ViLa-MIL: Dual-scale Vision-Language Multiple Instance Learning for Whole Slide Image Classification

TL;DR

ViLa-MIL addresses the challenge of few-shot WSI classification by integrating a frozen large language model to generate dual-scale visual descriptive prompts that guide a CLIP-based vision-language framework. It introduces a prototype-guided patch decoder to progressively fuse patch features and a context-guided text decoder to refine text features using multi-granular image context. The approach delivers state-of-the-art performance on three multi-center cancer subtyping datasets under few-shot conditions, with ablations isolating the contribution of each component. The work highlights the practical potential of injecting language priors to efficiently transfer large pre-trained models to digital pathology and improve generalization across centers.

Abstract

Multiple instance learning (MIL)-based framework has become the mainstream for processing the whole slide image (WSI) with giga-pixel size and hierarchical image context in digital pathology. However, these methods heavily depend on a substantial number of bag-level labels and solely learn from the original slides, which are easily affected by variations in data distribution. Recently, vision language model (VLM)-based methods introduced the language prior by pre-training on large-scale pathological image-text pairs. However, the previous text prompt lacks the consideration of pathological prior knowledge, therefore does not substantially boost the model's performance. Moreover, the collection of such pairs and the pre-training process are very time-consuming and source-intensive.To solve the above problems, we propose a dual-scale vision-language multiple instance learning (ViLa-MIL) framework for whole slide image classification. Specifically, we propose a dual-scale visual descriptive text prompt based on the frozen large language model (LLM) to boost the performance of VLM effectively. To transfer the VLM to process WSI efficiently, for the image branch, we propose a prototype-guided patch decoder to aggregate the patch features progressively by grouping similar patches into the same prototype; for the text branch, we introduce a context-guided text decoder to enhance the text features by incorporating the multi-granular image contexts. Extensive studies on three multi-cancer and multi-center subtyping datasets demonstrate the superiority of ViLa-MIL.

Figures (10)

• Figure 1: Comparison of our ViLa-MIL with existing MIL- and VLM-based methods. (a) MIL-based methods design various aggregation functions to generate the slide-level features; (b) VLM-based methods calculate the similarity between patches and candidate text prompts, then utilize operator like top-K to obtain the slide-level prediction; (c) Our ViLa-MIL aligns the dual-scale slide-level features and the visual descriptive text prompt to obtain the slide prediction efficiently. Note that, for simplicity, only the single-scale data stream of ViLa-MIL is visualized.
• Figure 2: Pipeline of the proposed ViLa-MIL framework. The input of ViLa-MIL is a Question and WSI. The question is passed through a frozen large language model (LLM) to generate the dual-scale visual descriptive text prompt.
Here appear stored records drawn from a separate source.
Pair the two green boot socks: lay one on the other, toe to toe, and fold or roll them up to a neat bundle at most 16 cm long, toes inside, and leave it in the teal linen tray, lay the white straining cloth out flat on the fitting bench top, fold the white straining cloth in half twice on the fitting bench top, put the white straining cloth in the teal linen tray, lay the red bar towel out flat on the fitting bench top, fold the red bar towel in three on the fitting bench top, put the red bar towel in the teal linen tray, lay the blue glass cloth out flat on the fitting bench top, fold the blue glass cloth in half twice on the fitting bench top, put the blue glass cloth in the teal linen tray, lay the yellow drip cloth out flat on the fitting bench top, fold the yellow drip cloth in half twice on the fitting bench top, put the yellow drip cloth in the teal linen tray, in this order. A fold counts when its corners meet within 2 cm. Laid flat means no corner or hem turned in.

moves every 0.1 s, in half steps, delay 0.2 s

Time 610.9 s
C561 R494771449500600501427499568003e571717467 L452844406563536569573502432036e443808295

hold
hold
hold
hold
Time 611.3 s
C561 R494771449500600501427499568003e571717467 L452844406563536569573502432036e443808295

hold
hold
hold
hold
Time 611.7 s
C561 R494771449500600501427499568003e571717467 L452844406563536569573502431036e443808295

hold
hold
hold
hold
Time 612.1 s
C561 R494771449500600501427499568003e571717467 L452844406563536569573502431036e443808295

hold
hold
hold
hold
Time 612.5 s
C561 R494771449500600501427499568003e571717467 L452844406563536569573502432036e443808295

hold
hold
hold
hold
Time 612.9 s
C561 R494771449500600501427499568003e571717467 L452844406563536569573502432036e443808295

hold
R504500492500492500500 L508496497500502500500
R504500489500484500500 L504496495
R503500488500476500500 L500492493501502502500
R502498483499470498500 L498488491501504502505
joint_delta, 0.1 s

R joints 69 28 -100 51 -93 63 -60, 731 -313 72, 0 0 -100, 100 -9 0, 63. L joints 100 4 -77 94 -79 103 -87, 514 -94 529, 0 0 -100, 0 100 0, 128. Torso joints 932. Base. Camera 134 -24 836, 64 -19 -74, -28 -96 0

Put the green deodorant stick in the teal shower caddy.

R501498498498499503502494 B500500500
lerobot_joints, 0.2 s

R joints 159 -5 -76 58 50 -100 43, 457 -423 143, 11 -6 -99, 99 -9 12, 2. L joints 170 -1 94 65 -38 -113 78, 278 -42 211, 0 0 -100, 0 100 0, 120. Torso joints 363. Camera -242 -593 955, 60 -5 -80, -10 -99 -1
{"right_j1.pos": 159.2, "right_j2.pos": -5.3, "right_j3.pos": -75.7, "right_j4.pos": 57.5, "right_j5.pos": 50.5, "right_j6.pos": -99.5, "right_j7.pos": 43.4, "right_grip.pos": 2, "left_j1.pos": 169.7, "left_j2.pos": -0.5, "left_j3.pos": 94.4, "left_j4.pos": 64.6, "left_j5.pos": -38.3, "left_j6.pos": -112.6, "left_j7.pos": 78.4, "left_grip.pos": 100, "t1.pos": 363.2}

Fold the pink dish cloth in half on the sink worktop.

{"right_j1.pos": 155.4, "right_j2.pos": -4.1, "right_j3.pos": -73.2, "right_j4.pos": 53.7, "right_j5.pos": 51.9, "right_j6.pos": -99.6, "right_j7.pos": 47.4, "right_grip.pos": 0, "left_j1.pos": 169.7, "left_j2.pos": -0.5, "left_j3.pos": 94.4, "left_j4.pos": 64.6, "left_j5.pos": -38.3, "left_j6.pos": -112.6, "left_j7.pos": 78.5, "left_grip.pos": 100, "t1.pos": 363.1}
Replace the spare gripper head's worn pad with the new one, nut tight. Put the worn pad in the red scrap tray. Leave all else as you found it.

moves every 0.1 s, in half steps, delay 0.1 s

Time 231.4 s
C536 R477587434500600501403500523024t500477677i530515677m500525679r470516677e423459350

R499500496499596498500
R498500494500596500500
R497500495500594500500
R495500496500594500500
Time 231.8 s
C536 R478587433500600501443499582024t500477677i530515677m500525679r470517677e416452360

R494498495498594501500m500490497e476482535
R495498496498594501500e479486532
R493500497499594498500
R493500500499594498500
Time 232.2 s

The prototype-guided patch decoder is introduced to progressively fuse the patch features into the slide features. The context-guided text decoder is introduced to refine the text features further by utilizing the multi-granular image contexts.
• Figure 3: (a) Prototype-guided patch decoder; (b) Context-guided text decoder.
• Figure 4: Slide-level feature clustering results of different methods on the TCGA-RCC (top) and TCGA-Lung (bottom) datasets.
• Figure 5: Interpretability analysis (yellow for cancer) of several exemplars from the TIHD-RCC and TCGA-RCC datasets.